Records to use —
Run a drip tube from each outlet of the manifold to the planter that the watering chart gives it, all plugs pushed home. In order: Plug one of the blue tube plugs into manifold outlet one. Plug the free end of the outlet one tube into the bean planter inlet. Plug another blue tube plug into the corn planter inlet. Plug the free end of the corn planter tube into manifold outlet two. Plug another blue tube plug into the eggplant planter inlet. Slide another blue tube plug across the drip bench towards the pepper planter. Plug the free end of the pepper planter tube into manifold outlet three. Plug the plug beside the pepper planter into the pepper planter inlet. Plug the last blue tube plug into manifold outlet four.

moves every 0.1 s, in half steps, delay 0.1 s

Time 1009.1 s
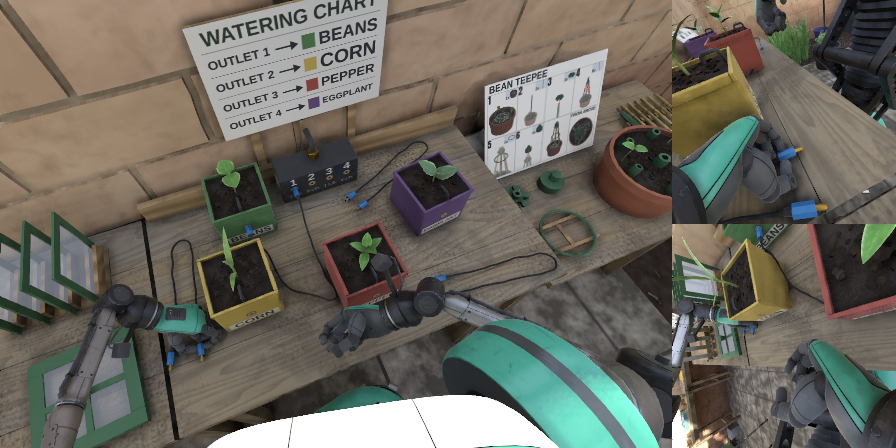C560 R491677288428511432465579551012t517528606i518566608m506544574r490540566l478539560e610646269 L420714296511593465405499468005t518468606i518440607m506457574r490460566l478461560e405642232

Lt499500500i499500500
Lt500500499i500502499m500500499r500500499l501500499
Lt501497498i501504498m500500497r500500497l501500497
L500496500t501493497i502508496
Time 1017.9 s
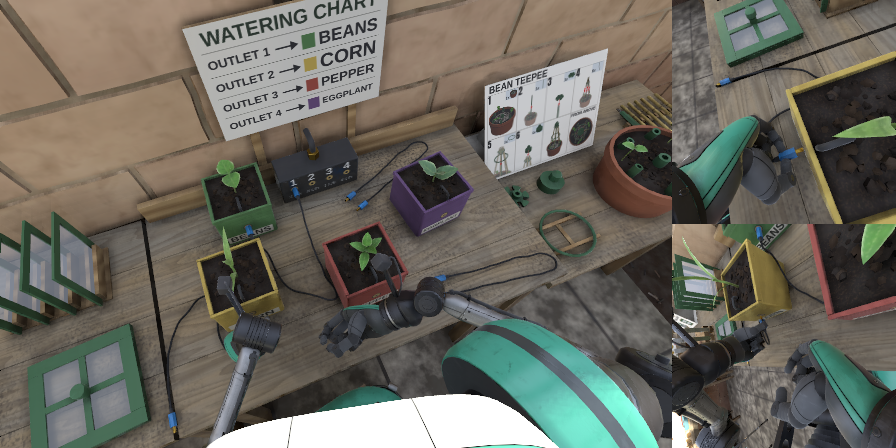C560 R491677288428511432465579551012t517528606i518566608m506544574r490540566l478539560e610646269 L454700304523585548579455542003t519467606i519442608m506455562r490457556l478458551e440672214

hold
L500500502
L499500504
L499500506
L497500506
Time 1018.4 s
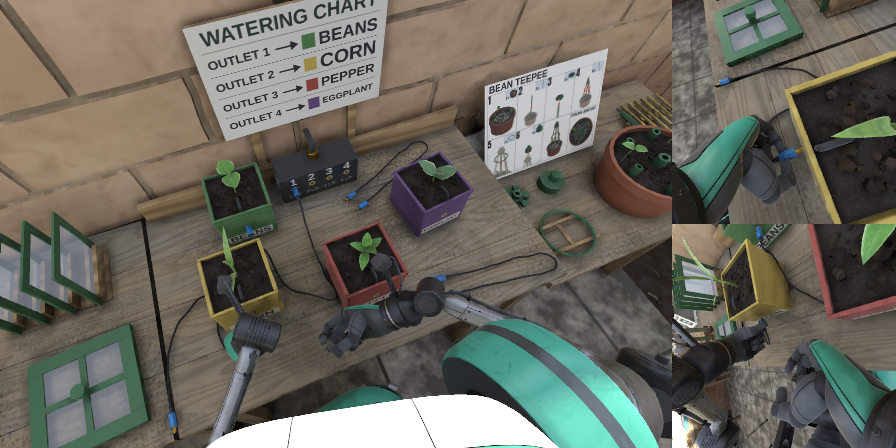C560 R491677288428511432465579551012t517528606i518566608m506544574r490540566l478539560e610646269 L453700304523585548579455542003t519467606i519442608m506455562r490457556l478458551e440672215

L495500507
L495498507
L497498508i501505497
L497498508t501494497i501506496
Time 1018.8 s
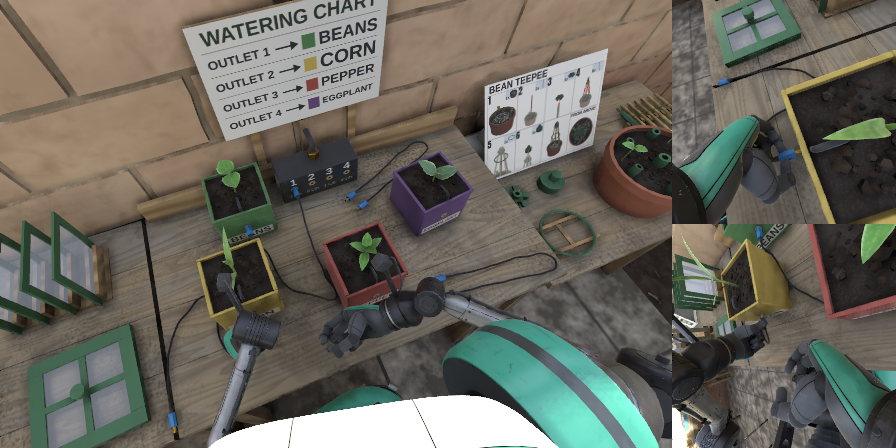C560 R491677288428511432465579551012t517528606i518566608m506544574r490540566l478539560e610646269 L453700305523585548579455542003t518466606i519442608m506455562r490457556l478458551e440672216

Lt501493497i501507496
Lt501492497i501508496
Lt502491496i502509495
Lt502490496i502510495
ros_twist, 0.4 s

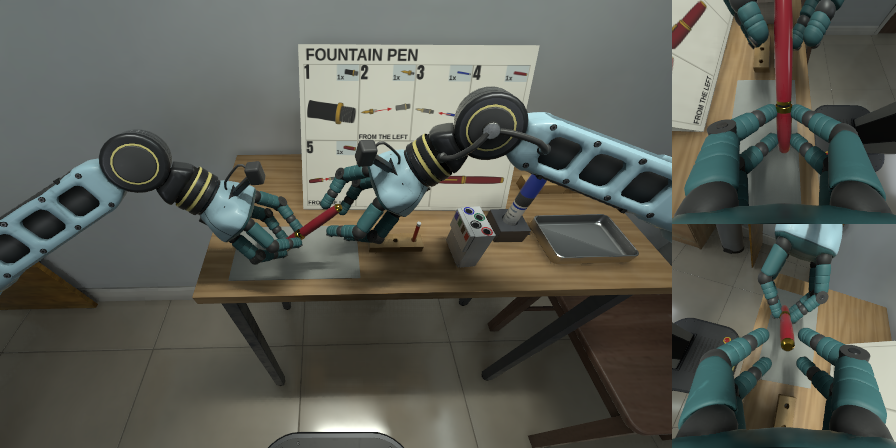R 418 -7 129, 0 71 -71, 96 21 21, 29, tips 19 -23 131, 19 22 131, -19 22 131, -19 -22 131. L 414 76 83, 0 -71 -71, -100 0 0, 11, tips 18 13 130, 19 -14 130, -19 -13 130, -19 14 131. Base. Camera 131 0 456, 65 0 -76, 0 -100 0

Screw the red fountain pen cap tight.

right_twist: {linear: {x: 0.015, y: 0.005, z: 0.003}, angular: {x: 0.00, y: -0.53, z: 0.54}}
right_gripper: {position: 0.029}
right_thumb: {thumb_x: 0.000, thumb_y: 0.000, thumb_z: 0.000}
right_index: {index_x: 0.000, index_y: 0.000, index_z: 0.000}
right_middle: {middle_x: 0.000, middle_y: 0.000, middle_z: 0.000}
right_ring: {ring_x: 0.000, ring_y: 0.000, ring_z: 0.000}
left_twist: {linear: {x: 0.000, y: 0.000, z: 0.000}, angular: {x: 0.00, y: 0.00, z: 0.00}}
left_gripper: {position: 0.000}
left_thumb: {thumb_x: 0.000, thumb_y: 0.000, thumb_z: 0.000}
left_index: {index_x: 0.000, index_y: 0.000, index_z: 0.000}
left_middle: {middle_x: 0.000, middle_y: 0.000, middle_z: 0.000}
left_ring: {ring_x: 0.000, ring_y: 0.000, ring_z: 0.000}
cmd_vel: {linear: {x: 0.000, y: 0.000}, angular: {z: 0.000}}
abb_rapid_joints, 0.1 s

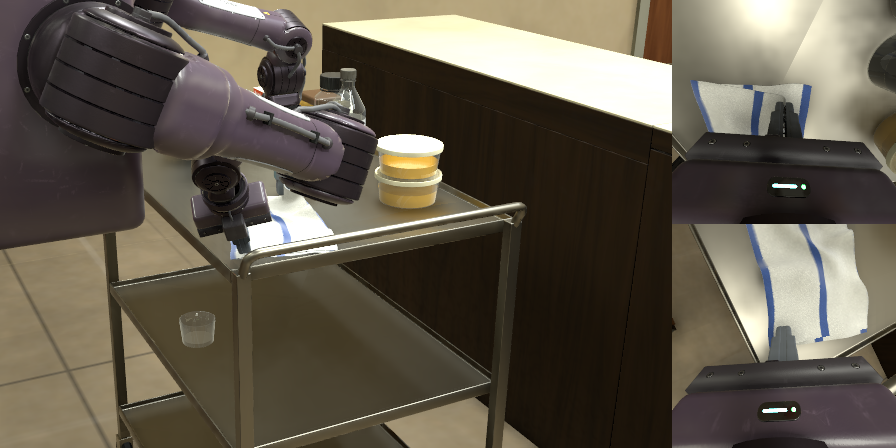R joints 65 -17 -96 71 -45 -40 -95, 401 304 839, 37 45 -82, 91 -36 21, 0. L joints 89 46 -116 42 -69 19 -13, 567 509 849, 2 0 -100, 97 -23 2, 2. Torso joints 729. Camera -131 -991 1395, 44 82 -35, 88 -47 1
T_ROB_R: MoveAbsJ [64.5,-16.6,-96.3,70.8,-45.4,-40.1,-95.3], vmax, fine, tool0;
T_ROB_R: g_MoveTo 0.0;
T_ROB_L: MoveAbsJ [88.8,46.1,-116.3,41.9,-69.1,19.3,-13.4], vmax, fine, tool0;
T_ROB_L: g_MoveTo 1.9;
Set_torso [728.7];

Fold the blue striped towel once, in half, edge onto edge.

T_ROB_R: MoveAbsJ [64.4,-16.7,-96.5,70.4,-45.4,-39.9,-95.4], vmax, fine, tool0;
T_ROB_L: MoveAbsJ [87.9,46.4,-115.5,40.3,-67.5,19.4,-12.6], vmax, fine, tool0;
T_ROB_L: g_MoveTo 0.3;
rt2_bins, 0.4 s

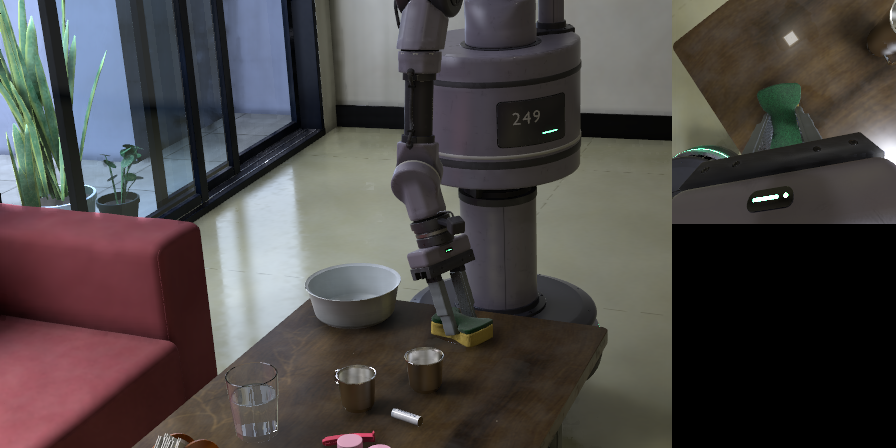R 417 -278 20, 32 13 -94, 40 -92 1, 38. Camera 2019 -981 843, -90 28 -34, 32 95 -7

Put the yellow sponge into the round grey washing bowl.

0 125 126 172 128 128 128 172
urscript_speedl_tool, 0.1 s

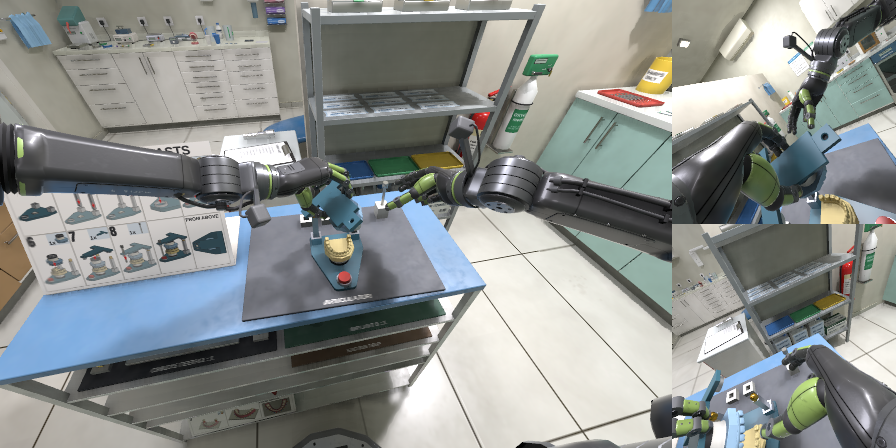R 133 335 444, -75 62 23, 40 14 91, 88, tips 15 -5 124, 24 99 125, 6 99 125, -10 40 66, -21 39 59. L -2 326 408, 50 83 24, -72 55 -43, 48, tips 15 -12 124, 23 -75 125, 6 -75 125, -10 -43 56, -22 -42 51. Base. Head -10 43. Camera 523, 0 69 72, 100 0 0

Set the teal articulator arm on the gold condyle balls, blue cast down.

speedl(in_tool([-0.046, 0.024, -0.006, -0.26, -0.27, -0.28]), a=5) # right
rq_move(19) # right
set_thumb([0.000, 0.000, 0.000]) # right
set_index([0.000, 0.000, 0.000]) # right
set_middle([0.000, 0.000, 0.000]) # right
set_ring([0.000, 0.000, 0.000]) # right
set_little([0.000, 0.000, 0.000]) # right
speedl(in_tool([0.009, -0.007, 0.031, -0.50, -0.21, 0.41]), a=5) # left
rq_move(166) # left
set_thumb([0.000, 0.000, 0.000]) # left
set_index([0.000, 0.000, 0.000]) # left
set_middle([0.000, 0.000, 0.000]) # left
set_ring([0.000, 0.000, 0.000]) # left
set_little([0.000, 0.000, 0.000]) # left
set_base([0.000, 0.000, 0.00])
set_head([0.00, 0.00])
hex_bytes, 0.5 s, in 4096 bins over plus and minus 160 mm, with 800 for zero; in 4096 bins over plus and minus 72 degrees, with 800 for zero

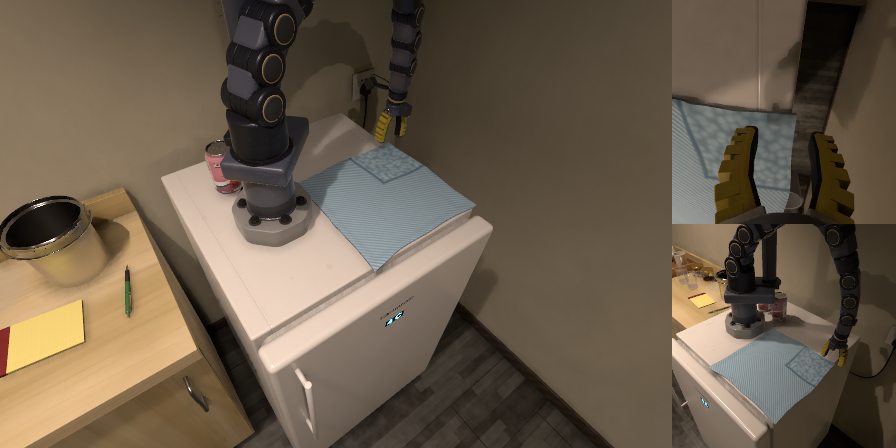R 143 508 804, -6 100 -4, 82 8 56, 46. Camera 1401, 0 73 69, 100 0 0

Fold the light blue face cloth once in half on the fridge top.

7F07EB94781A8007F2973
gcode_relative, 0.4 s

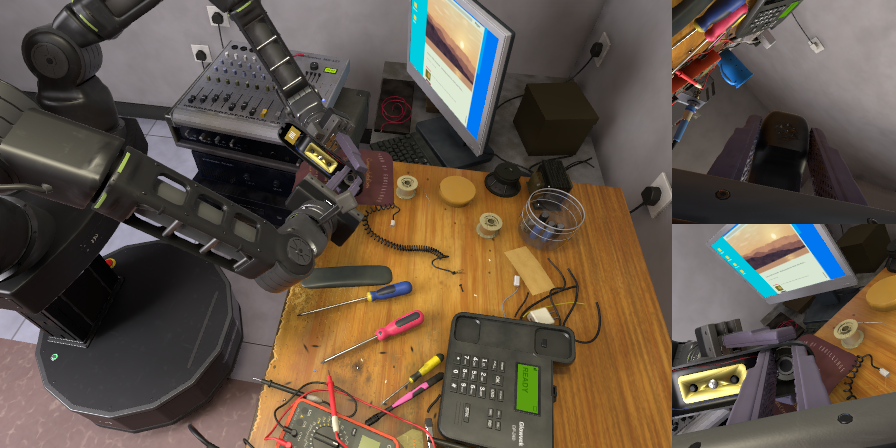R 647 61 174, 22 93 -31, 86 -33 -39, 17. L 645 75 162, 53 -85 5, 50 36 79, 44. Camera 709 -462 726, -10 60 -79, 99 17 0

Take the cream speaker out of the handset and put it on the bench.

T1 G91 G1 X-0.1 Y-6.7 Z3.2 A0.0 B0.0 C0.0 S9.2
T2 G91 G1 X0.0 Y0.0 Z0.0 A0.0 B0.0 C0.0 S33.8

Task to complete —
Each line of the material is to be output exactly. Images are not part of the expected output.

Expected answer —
Run a drip tube from each outlet of the manifold to the planter that the watering chart gives it, all plugs pushed home. In order: Plug one of the blue tube plugs into manifold outlet one. Plug the free end of the outlet one tube into the bean planter inlet. Plug another blue tube plug into the corn planter inlet. Plug the free end of the corn planter tube into manifold outlet two. Plug another blue tube plug into the eggplant planter inlet. Slide another blue tube plug across the drip bench towards the pepper planter. Plug the free end of the pepper planter tube into manifold outlet three. Plug the plug beside the pepper planter into the pepper planter inlet. Plug the last blue tube plug into manifold outlet four.

moves every 0.1 s, in half steps, delay 0.1 s

Time 1009.1 s
C560 R491677288428511432465579551012t517528606i518566608m506544574r490540566l478539560e610646269 L420714296511593465405499468005t518468606i518440607m506457574r490460566l478461560e405642232

Lt499500500i499500500
Lt500500499i500502499m500500499r500500499l501500499
Lt501497498i501504498m500500497r500500497l501500497
L500496500t501493497i502508496
Time 1017.9 s
C560 R491677288428511432465579551012t517528606i518566608m506544574r490540566l478539560e610646269 L454700304523585548579455542003t519467606i519442608m506455562r490457556l478458551e440672214

hold
L500500502
L499500504
L499500506
L497500506
Time 1018.4 s
C560 R491677288428511432465579551012t517528606i518566608m506544574r490540566l478539560e610646269 L453700304523585548579455542003t519467606i519442608m506455562r490457556l478458551e440672215

L495500507
L495498507
L497498508i501505497
L497498508t501494497i501506496
Time 1018.8 s
C560 R491677288428511432465579551012t517528606i518566608m506544574r490540566l478539560e610646269 L453700305523585548579455542003t518466606i519442608m506455562r490457556l478458551e440672216

Lt501493497i501507496
Lt501492497i501508496
Lt502491496i502509495
Lt502490496i502510495
ros_twist, 0.4 s

R 418 -7 129, 0 71 -71, 96 21 21, 29, tips 19 -23 131, 19 22 131, -19 22 131, -19 -22 131. L 414 76 83, 0 -71 -71, -100 0 0, 11, tips 18 13 130, 19 -14 130, -19 -13 130, -19 14 131. Base. Camera 131 0 456, 65 0 -76, 0 -100 0

Screw the red fountain pen cap tight.

right_twist: {linear: {x: 0.015, y: 0.005, z: 0.003}, angular: {x: 0.00, y: -0.53, z: 0.54}}
right_gripper: {position: 0.029}
right_thumb: {thumb_x: 0.000, thumb_y: 0.000, thumb_z: 0.000}
right_index: {index_x: 0.000, index_y: 0.000, index_z: 0.000}
right_middle: {middle_x: 0.000, middle_y: 0.000, middle_z: 0.000}
right_ring: {ring_x: 0.000, ring_y: 0.000, ring_z: 0.000}
left_twist: {linear: {x: 0.000, y: 0.000, z: 0.000}, angular: {x: 0.00, y: 0.00, z: 0.00}}
left_gripper: {position: 0.000}
left_thumb: {thumb_x: 0.000, thumb_y: 0.000, thumb_z: 0.000}
left_index: {index_x: 0.000, index_y: 0.000, index_z: 0.000}
left_middle: {middle_x: 0.000, middle_y: 0.000, middle_z: 0.000}
left_ring: {ring_x: 0.000, ring_y: 0.000, ring_z: 0.000}
cmd_vel: {linear: {x: 0.000, y: 0.000}, angular: {z: 0.000}}
abb_rapid_joints, 0.1 s

R joints 65 -17 -96 71 -45 -40 -95, 401 304 839, 37 45 -82, 91 -36 21, 0. L joints 89 46 -116 42 -69 19 -13, 567 509 849, 2 0 -100, 97 -23 2, 2. Torso joints 729. Camera -131 -991 1395, 44 82 -35, 88 -47 1
T_ROB_R: MoveAbsJ [64.5,-16.6,-96.3,70.8,-45.4,-40.1,-95.3], vmax, fine, tool0;
T_ROB_R: g_MoveTo 0.0;
T_ROB_L: MoveAbsJ [88.8,46.1,-116.3,41.9,-69.1,19.3,-13.4], vmax, fine, tool0;
T_ROB_L: g_MoveTo 1.9;
Set_torso [728.7];

Fold the blue striped towel once, in half, edge onto edge.

T_ROB_R: MoveAbsJ [64.4,-16.7,-96.5,70.4,-45.4,-39.9,-95.4], vmax, fine, tool0;
T_ROB_L: MoveAbsJ [87.9,46.4,-115.5,40.3,-67.5,19.4,-12.6], vmax, fine, tool0;
T_ROB_L: g_MoveTo 0.3;
rt2_bins, 0.4 s

R 417 -278 20, 32 13 -94, 40 -92 1, 38. Camera 2019 -981 843, -90 28 -34, 32 95 -7

Put the yellow sponge into the round grey washing bowl.

0 125 126 172 128 128 128 172
urscript_speedl_tool, 0.1 s

R 133 335 444, -75 62 23, 40 14 91, 88, tips 15 -5 124, 24 99 125, 6 99 125, -10 40 66, -21 39 59. L -2 326 408, 50 83 24, -72 55 -43, 48, tips 15 -12 124, 23 -75 125, 6 -75 125, -10 -43 56, -22 -42 51. Base. Head -10 43. Camera 523, 0 69 72, 100 0 0

Set the teal articulator arm on the gold condyle balls, blue cast down.

speedl(in_tool([-0.046, 0.024, -0.006, -0.26, -0.27, -0.28]), a=5) # right
rq_move(19) # right
set_thumb([0.000, 0.000, 0.000]) # right
set_index([0.000, 0.000, 0.000]) # right
set_middle([0.000, 0.000, 0.000]) # right
set_ring([0.000, 0.000, 0.000]) # right
set_little([0.000, 0.000, 0.000]) # right
speedl(in_tool([0.009, -0.007, 0.031, -0.50, -0.21, 0.41]), a=5) # left
rq_move(166) # left
set_thumb([0.000, 0.000, 0.000]) # left
set_index([0.000, 0.000, 0.000]) # left
set_middle([0.000, 0.000, 0.000]) # left
set_ring([0.000, 0.000, 0.000]) # left
set_little([0.000, 0.000, 0.000]) # left
set_base([0.000, 0.000, 0.00])
set_head([0.00, 0.00])
hex_bytes, 0.5 s, in 4096 bins over plus and minus 160 mm, with 800 for zero; in 4096 bins over plus and minus 72 degrees, with 800 for zero

R 143 508 804, -6 100 -4, 82 8 56, 46. Camera 1401, 0 73 69, 100 0 0

Fold the light blue face cloth once in half on the fridge top.

7F07EB94781A8007F2973
gcode_relative, 0.4 s

R 647 61 174, 22 93 -31, 86 -33 -39, 17. L 645 75 162, 53 -85 5, 50 36 79, 44. Camera 709 -462 726, -10 60 -79, 99 17 0

Take the cream speaker out of the handset and put it on the bench.

T1 G91 G1 X-0.1 Y-6.7 Z3.2 A0.0 B0.0 C0.0 S9.2
T2 G91 G1 X0.0 Y0.0 Z0.0 A0.0 B0.0 C0.0 S33.8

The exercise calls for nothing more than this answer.